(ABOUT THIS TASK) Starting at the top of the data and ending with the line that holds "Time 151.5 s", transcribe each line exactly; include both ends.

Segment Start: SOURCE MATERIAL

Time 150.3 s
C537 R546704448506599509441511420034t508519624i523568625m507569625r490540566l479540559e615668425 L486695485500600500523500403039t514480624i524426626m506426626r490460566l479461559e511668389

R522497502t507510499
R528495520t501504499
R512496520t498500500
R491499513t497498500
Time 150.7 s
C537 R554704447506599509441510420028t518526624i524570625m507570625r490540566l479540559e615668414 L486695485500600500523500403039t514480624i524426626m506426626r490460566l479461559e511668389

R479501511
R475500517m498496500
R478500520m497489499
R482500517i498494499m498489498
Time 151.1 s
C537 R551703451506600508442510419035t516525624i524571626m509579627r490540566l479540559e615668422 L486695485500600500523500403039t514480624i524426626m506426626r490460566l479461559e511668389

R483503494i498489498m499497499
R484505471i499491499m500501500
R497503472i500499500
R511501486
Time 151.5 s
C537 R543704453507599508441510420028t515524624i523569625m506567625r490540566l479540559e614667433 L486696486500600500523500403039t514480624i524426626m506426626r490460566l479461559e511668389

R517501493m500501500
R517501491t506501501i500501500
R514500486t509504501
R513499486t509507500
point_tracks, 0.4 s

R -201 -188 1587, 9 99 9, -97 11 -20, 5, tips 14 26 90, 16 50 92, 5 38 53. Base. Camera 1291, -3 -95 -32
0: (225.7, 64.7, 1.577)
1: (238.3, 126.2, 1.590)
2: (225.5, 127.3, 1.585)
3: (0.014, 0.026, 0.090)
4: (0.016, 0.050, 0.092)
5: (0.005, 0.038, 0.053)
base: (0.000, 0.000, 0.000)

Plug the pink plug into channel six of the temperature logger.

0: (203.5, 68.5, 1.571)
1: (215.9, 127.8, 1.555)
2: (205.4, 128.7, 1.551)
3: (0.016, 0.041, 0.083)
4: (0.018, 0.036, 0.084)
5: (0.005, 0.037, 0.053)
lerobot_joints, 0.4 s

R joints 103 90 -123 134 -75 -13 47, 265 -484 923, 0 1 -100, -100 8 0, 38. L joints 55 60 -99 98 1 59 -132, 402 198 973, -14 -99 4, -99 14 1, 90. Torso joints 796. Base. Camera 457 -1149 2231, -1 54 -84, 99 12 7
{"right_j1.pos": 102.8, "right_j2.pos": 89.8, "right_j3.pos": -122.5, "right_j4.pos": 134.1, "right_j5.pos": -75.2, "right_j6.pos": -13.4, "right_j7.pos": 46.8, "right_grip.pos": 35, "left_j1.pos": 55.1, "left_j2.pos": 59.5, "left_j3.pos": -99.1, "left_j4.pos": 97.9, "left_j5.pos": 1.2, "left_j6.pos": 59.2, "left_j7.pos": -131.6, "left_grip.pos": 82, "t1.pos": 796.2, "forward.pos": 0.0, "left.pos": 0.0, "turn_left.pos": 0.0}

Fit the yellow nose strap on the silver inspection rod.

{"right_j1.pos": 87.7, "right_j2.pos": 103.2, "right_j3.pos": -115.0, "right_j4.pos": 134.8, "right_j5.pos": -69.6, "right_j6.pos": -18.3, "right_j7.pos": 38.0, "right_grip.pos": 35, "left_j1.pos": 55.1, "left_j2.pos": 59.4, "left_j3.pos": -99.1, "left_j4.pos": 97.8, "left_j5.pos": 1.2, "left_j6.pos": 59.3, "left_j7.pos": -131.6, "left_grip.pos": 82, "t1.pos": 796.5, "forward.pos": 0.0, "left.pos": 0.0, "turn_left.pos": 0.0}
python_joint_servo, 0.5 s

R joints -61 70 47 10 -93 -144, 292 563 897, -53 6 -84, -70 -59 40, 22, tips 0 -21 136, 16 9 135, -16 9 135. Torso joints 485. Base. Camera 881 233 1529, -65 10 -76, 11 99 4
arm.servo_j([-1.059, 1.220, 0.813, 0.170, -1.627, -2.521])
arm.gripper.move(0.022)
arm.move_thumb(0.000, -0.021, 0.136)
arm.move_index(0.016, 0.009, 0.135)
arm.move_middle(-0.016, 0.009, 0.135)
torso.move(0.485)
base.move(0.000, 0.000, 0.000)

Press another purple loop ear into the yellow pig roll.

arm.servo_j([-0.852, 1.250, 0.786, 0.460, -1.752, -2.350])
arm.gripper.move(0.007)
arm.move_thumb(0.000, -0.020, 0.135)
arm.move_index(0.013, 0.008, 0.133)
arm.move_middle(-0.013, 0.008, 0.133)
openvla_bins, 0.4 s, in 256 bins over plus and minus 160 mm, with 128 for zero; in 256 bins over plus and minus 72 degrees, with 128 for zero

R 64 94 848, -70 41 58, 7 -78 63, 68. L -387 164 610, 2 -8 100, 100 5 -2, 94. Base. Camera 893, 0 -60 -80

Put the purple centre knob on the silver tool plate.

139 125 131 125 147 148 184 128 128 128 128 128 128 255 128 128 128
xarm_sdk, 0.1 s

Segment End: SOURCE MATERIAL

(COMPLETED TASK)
Time 150.3 s
C537 R546704448506599509441511420034t508519624i523568625m507569625r490540566l479540559e615668425 L486695485500600500523500403039t514480624i524426626m506426626r490460566l479461559e511668389

R522497502t507510499
R528495520t501504499
R512496520t498500500
R491499513t497498500
Time 150.7 s
C537 R554704447506599509441510420028t518526624i524570625m507570625r490540566l479540559e615668414 L486695485500600500523500403039t514480624i524426626m506426626r490460566l479461559e511668389

R479501511
R475500517m498496500
R478500520m497489499
R482500517i498494499m498489498
Time 151.1 s
C537 R551703451506600508442510419035t516525624i524571626m509579627r490540566l479540559e615668422 L486695485500600500523500403039t514480624i524426626m506426626r490460566l479461559e511668389

R483503494i498489498m499497499
R484505471i499491499m500501500
R497503472i500499500
R511501486
Time 151.5 s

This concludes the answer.